The British got a statement of ''complete solidarity'' on their Falklands ordeal. The Italians won inclusion in the currency intervention study. The Japanese were pleased to escape the conference with an agreement to take up later their agricultural trade differences with the US, and to discuss at the GATT session in November such issues as trade barriers in services and investments.
''It was a sign of the health of the group that they could attack the issues so directly,'' said one of the chief American negotiators. ''The tough issues were all addressed.''
The summitteers reported this year's session had been tougher and more bruising than previous summits.
And the negotiations were complicated by breaking foreign policy events in other parts of the world.
The Reagan foreign affairs team, on its first road tour away from North America, badly mishandled a UN vote on the Falklands casting a veto but subsequently indicating it should have been an abstention, switching a no vote to an abstention, and prompting a British official to label the American second thoughts ''duplicitous.'' The Reagan team responded more smoothly to the latest Mideast flare-up: setting up a Versailles operation center while appealing for a cease-fire.
Reagan wanted the summit, the first event in his 10-day European trip, which culminates in a NATO summit June 9 and 10, to show himself in a more moderate light, to offset earlier impressions of him in Europe as a fundamentalist cold warrior and free enterprise hard-liner.
Yet he came across as firmly set in his ways, at least in economic matters, while willing to listen to the views of others.
Reagan gave little actual ground on the issue that meant the most to the French: a US pledge to intervene against erratic swings in exchange rates. The seven nations agreed to a joint study of whether such intervention would prove worthwhile. But the US delegation clearly prejudged the outcome by saying its previous study of US dollar intervention showed that a country's policy on inflation made its currency vulnerable to swings. Intervention is useless, except in times of extreme crisis like the attempted shooting of a president, to correct the policy flaw. It also said there would likely be no change in US intervention actions, reserved for ''disorderly markets'' - a term left to individual nations to define.
On the North-South issue the US also held to its previous position that institutions like the World Bank would not be bypassed by casting ''global negotiations'' into the United Nations--an arena where the US would have far less control.
The Reaganites also undercut France's high-technology study by pointing out that an attempt to anticipate inventions during the Franklin Roosevelt era failed to foresee television, the jet airplane, and the ballpoint pen.
The most frustrating issue--failure of the Western economies to resist soaring interest rates, recession, and joblessness--was not addressed directly.

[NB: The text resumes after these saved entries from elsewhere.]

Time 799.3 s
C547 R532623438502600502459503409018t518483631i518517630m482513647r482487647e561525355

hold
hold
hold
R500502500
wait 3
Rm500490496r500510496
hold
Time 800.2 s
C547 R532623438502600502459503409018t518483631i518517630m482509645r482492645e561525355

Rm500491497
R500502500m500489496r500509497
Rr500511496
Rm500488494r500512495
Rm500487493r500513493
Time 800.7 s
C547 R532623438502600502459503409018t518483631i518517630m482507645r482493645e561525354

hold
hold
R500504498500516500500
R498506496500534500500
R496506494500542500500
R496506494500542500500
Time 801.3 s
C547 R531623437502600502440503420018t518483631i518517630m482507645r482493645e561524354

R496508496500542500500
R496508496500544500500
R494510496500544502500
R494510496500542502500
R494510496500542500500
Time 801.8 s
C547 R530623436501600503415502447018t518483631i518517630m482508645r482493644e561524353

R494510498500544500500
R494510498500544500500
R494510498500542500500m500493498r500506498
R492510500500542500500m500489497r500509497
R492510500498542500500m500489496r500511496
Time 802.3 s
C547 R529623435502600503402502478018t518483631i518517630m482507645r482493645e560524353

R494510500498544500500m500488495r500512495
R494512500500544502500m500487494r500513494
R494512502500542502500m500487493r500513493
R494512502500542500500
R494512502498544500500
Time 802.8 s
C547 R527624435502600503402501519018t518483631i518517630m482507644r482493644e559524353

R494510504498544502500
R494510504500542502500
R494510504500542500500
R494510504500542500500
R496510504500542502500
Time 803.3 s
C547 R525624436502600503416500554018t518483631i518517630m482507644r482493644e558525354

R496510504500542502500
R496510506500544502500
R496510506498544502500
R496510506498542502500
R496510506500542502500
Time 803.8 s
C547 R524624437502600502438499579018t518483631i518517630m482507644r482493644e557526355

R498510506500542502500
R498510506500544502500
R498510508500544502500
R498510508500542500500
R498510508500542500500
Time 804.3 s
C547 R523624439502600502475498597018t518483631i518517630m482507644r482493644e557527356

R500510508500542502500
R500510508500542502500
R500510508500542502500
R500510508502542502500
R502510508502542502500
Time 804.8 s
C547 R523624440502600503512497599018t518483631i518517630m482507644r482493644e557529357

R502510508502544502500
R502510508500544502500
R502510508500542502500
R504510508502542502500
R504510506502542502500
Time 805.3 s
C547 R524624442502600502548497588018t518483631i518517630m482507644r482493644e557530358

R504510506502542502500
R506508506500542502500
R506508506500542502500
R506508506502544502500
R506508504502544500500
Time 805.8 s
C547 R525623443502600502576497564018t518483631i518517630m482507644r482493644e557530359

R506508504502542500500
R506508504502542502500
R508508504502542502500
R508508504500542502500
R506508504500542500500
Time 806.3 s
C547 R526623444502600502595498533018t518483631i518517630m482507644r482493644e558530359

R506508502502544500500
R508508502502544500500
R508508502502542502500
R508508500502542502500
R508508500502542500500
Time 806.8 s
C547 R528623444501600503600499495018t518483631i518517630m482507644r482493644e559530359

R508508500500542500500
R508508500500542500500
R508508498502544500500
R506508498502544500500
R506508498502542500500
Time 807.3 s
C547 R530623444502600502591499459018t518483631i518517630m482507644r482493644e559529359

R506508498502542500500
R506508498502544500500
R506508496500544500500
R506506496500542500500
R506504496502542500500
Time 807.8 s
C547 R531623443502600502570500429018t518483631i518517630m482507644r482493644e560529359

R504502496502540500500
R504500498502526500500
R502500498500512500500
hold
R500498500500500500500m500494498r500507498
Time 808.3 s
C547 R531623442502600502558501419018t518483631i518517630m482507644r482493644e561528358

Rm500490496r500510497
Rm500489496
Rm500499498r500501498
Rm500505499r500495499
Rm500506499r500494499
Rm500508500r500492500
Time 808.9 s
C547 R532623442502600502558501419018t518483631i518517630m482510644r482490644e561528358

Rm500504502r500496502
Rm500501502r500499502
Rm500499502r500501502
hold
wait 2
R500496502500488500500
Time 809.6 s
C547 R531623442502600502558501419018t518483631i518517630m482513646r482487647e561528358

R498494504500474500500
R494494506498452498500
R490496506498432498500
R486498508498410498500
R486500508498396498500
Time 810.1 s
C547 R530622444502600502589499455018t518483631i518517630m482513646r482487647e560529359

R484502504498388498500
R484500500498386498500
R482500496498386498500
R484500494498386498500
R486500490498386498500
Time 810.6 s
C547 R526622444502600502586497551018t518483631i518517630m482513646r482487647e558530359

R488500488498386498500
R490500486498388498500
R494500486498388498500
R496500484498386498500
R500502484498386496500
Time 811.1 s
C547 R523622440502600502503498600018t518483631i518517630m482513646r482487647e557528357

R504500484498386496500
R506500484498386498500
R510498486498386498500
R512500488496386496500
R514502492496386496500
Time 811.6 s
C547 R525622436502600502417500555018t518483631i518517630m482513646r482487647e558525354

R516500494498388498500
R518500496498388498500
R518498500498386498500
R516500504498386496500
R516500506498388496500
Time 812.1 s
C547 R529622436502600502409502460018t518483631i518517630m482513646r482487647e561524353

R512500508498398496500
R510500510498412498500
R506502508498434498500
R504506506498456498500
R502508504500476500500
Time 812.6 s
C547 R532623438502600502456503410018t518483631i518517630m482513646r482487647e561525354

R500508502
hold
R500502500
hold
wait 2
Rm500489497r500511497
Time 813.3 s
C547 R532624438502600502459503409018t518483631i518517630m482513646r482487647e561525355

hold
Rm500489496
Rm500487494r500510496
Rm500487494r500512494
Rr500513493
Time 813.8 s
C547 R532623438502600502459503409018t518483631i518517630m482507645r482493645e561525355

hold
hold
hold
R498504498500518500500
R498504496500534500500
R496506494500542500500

''What we most wanted,'' a Canadian negotiator said, ''was to achieve some easing of US interest rates. We were told in Ottawa by Reagan last summer that interest rates would drop by the end of the year. US interest rates are high at a time when inflation is low. You can gloss over this at Versailles, but our principal concern remains interest rates that smother growth.''
Last month Canada's unemployment soared to 10.2 from 9.6 percent the previous month.
To the Canadians, Japanese, and other participants, Reagan's emphasis on Soviet trade dangers cast the credit issue in the wrong terms and moved the conference away from more purely economic matters. Canada's trade with the USSR is mostly grain, for cash and not credit. Such trade for Canada and the US would not likely be affected by the Reagan stance on trade credits.
American officials say that Soviet trade abetted by government credits amounts to only $3 billion, or 10 perecent of the $30 billion trade. The amount of trade affected by the seven nations' agreement is small compared to the overall Soviet economic machine.